9 thoughts on “A Message to Public Officials on Food Safety

  1. Reblogged this on Girl Gone Farming and commented:
    I try to steer clear of controversial topics here on the blog. My position on GMOs and conventional agriculture are apparent, but I don’t like to harp on them. That isn’t why I started this blog. Even so, some issues deserve attention and the Food Safety Modernization Act is one of those. I don’t feel comfortable enough in my own knowledge to do a full post so please check out this post from Brian and PASA over at Write to Farm.

    • Thanks Becca! We’re just trying to keep it as easy as possible for folks like you to get started in the business. Goodness knows we’re going to need lots of new farmers to help produce good food in the future!

    • Well Brian I sent in the comments. Thanks again for all your efforts. Unfortunately I typed 5 pages and it would only take 5000 characters at a time, so I had to cut and paste it into smaller batches and then do both the produce rule and the preventative control separate, but it is in there now. Lord helps us!
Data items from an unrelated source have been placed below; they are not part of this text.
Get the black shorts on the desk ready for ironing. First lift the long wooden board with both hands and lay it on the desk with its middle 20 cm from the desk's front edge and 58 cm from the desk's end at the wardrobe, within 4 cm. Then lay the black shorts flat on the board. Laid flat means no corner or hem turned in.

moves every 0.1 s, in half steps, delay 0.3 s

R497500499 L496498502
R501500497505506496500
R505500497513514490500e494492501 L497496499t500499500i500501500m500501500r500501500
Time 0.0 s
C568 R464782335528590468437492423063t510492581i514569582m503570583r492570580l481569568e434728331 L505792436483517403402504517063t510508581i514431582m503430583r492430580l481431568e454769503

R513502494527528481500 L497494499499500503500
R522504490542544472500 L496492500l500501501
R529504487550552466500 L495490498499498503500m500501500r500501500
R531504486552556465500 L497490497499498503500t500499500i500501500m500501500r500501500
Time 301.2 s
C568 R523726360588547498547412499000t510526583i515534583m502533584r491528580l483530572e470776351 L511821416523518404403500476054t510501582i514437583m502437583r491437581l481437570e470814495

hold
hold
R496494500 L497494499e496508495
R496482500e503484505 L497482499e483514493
      • Thanks Keith. I’m really glad you got your comments in, even if it was a little cumbersome in the end. There is actually an option to upload a file of any size as the substance of your comments. For instance, my comments were about 50,000 characters, and loaded without a problem in both places. If you want to do it again that way, it only takes about 2 minutes per docket (Produce and Preventive Controls), and there’s no problem filing multiple times. But that’s up to you . . . I’m sure your comments are fine as is. B.
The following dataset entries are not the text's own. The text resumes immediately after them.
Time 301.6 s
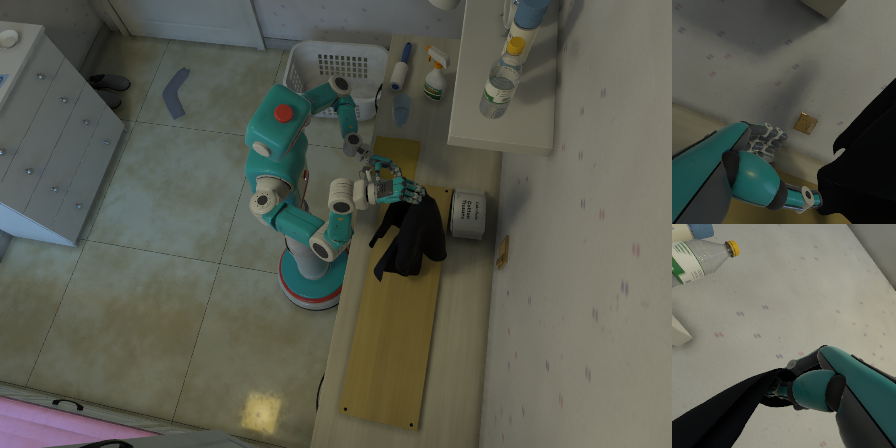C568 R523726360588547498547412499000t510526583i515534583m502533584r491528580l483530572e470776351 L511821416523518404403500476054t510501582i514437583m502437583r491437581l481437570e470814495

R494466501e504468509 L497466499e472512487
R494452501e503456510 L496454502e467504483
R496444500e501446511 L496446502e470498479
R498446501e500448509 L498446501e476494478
  2. Food borne illness costs our economy a staggering sum. $77B
    http://www.foodsafetynews.com/2012/01/foodborne-illness-costs-77-billion-annually-study-finds/#.UoDtevmsiM4
    So while “only” 5K deaths are reported, that’s hardly the whole picture and it is woefully misrepresenting the scope of the issue. Traffic accidents cost the country $300B http://newsroom.aaa.com/2011/11/aaa-study-finds-costs-associated-with-traffic-crashes-are-more-than-three-times-greater-than-congestion-costs/ almost for times the cost, but, on a per incident basis, a FAR lower number. Ergo, addressing FBI is even MORE costly to America on a per incident basis.
    As far as regulations, the government doesn’t by and large regulate risks in any sphere. They regulate hazards. The market regulates risk. As it is in food as well. FSMA is merely an update to the hazards regulations. And hazards are independent of the number of items produced, no matter what the item is. The market, through 3rd party certifications is addressing the risks AND the hazards. So, really, if operations want to grow, FSMA or no, they are going to need written food safety plans that address the hazards of their operations.

    • What we need is more and better science that doesn’t keep moving around to suit the political winds. Just as FSMA was passing Congress in late 2010, the FDA revised downward its estimates of deaths per year from food-borne pathogens to 3,000 (retroactively), and since then has put out more diffuse statements making it look like the real number is something just under 1,500. And so far as I know, none of these numbers have been adjusted in any way for corollary problems with aging or weakened immune systems. Meanwhile, no one really disputes the vastly larger number of deaths in the country due to poor diets, including lack of available fresh fruits and vegetables in both urban and many rural communities. One could easily argue that our eye has been on the wrong ball all along.